- Leader: Muhammad Hegazy
- Secretary-General: Mohamed Abu Samra
- Deputy Head: Magdy Salem
- Founded: April 2011
- Ideology: Islamism Religious conservatism Mixed economy
- National affiliation: Egyptian Islamic Jihad
- House of Representatives: 0 / 568

= Islamic Party (Egypt) =

Political party in Egypt

Logo of the party under its former name

The Islamic Party (formerly known as the Peace and Development Party (حزب السلامة والتنمية) or Safety and Development Party) is an Islamist political party in Egypt. The name of the party was changed in approximately December 2012. The main leaders of the group are Mohamed Abu Samra and Kamal Habib. The party is backed by the Egyptian Islamic Jihad group. Most of the founders of the party are former members of the organization. Many members of the party have court rulings that bar them from running for elected office.

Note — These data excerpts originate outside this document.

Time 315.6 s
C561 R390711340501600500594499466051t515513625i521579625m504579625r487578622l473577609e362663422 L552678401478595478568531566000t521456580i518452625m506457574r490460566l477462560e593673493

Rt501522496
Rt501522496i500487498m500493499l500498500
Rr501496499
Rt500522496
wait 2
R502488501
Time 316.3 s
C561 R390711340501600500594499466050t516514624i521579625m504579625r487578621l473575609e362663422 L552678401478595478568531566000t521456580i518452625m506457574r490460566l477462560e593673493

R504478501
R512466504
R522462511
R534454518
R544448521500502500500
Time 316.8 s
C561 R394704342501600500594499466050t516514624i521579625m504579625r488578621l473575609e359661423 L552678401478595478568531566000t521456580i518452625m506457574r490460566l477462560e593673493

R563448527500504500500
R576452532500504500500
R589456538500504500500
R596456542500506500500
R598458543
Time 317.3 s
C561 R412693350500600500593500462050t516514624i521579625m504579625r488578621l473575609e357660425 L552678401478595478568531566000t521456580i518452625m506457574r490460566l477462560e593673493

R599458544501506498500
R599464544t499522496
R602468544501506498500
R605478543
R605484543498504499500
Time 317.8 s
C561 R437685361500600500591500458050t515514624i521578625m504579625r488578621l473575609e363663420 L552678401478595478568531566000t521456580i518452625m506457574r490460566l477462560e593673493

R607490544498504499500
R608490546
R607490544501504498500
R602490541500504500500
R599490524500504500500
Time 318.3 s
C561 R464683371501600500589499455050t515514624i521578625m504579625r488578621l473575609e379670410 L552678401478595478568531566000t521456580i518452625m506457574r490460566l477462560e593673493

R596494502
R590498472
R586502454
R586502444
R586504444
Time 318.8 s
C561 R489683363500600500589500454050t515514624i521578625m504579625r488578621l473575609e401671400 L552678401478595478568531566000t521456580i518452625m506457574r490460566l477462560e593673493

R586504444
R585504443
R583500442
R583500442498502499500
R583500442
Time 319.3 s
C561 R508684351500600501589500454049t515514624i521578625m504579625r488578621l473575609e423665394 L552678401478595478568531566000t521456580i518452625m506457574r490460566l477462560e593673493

The party and Egyptian Islamic Jihad withdrew from the Anti-Coup Alliance in January 2014. One of the reasons for the withdrawal was the rejection by the pro-Morsi coalition of the initiative put forth by the Islamic Party that sought to end the crisis by appointing a presidential council composed of a civilian, an Islamist and a member of the army. The party called for a "negotiated" solution on 8 February 2014. The party rejoined the alliance around March 2014, though there are indications that it has withdrawn again.

== Basic tenets ==
The party is in favour of putting the Camp David Accords to a public referendum, expanding Islamic banking, abolishing mixed-sex education in secondary schools, forming a cultural media council to monitor the Egyptian media, respecting private property, progressive taxation, and is in favour of setting a minimum and maximum wage in line with inflation.

== Ideology ==
The secretary general of the party, Mohamed Abu Samra, stated that it would vigorously oppose returning Egyptian Jews of Israeli descent to Egypt in response to a comment made by Essam el-Erian, a member of the Freedom and Justice Party and an adviser to President Morsi; he also stated that according to Sharia law, Jews deserve to be killed.